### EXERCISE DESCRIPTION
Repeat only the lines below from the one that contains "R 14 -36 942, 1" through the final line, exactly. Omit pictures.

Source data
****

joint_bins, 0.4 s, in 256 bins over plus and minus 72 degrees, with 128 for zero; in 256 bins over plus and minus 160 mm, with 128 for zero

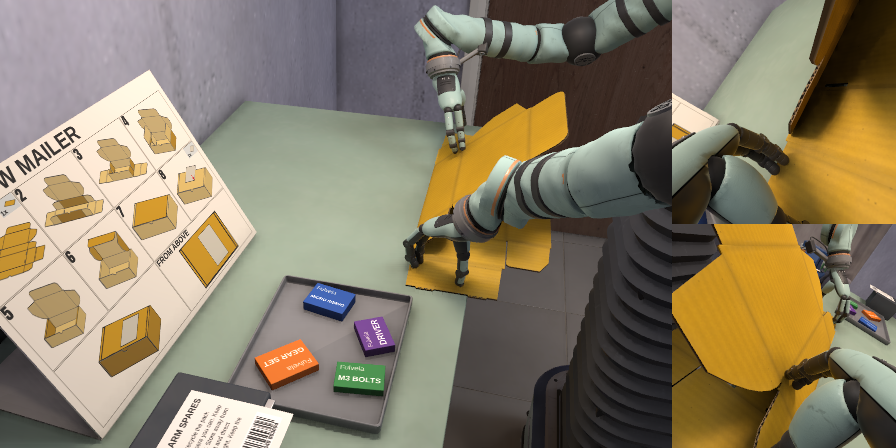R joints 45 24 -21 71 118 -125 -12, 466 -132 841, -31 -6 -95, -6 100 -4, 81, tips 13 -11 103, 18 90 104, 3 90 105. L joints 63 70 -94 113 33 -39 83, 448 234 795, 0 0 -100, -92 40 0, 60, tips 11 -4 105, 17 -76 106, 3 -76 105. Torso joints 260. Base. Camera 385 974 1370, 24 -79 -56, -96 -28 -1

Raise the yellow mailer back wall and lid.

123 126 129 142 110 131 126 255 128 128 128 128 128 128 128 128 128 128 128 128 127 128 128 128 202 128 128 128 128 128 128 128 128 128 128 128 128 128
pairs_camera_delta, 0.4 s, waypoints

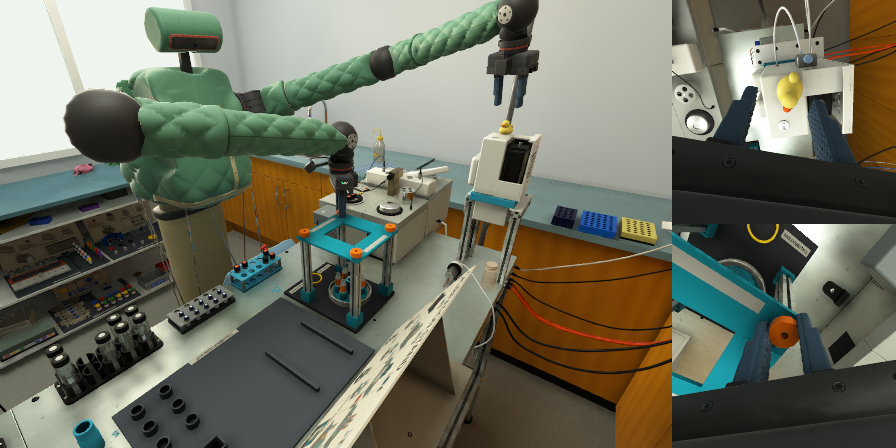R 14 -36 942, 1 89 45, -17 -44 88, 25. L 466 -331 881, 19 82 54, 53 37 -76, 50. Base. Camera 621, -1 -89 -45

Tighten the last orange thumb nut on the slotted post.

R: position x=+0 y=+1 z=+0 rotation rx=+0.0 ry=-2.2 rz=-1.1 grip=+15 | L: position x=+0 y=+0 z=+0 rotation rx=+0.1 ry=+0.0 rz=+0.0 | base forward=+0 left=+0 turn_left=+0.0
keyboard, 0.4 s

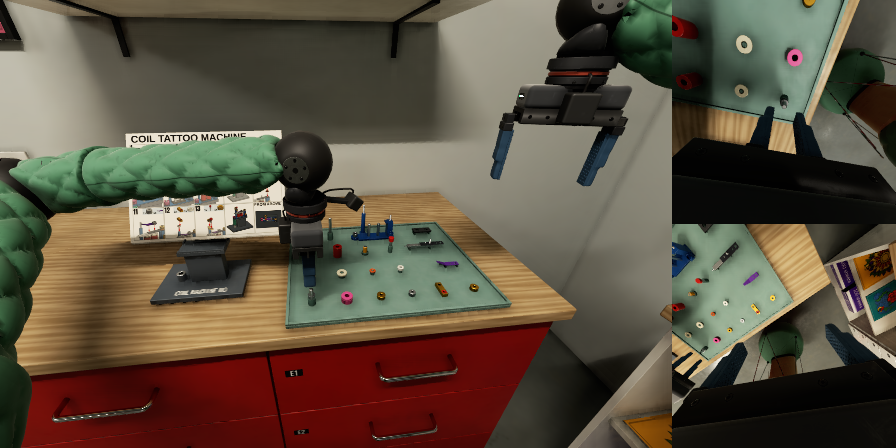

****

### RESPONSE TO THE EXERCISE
R 14 -36 942, 1 89 45, -17 -44 88, 25. L 466 -331 881, 19 82 54, 53 37 -76, 50. Base. Camera 621, -1 -89 -45

Tighten the last orange thumb nut on the slotted post.

R: position x=+0 y=+1 z=+0 rotation rx=+0.0 ry=-2.2 rz=-1.1 grip=+15 | L: position x=+0 y=+0 z=+0 rotation rx=+0.1 ry=+0.0 rz=+0.0 | base forward=+0 left=+0 turn_left=+0.0
keyboard, 0.4 s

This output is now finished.